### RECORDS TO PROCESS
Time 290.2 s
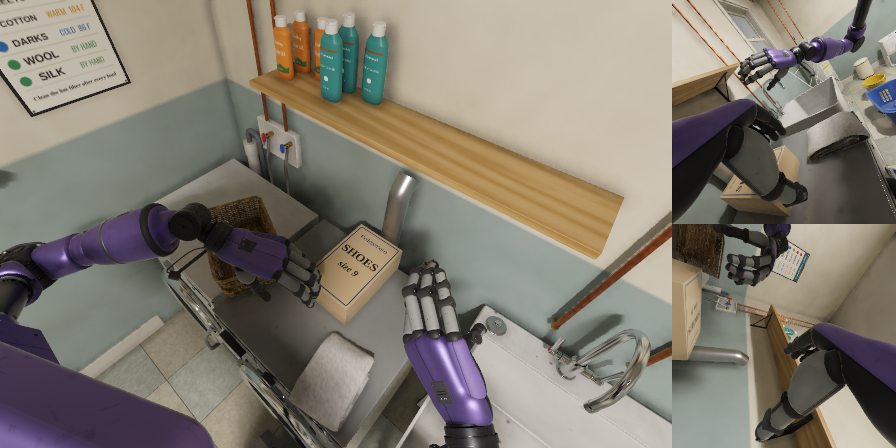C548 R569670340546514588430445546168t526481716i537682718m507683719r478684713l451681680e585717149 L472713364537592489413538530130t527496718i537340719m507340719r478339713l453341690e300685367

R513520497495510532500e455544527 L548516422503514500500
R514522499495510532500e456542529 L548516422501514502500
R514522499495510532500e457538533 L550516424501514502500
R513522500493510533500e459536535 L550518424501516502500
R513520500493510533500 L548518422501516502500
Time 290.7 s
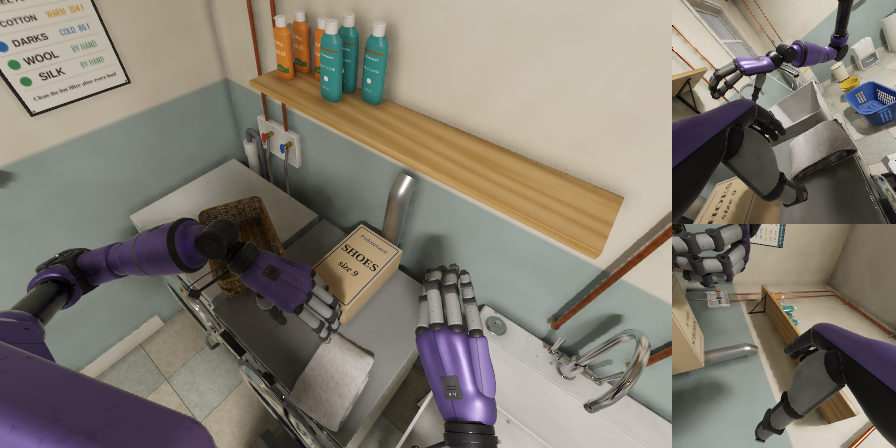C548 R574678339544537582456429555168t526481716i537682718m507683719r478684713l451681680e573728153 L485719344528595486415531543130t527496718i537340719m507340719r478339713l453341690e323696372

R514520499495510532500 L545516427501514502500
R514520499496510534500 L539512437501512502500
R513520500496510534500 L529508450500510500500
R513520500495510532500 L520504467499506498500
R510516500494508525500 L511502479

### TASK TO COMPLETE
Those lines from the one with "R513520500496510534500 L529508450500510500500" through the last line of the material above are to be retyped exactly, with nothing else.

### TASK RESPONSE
R513520500496510534500 L529508450500510500500
R513520500495510532500 L520504467499506498500
R510516500494508525500 L511502479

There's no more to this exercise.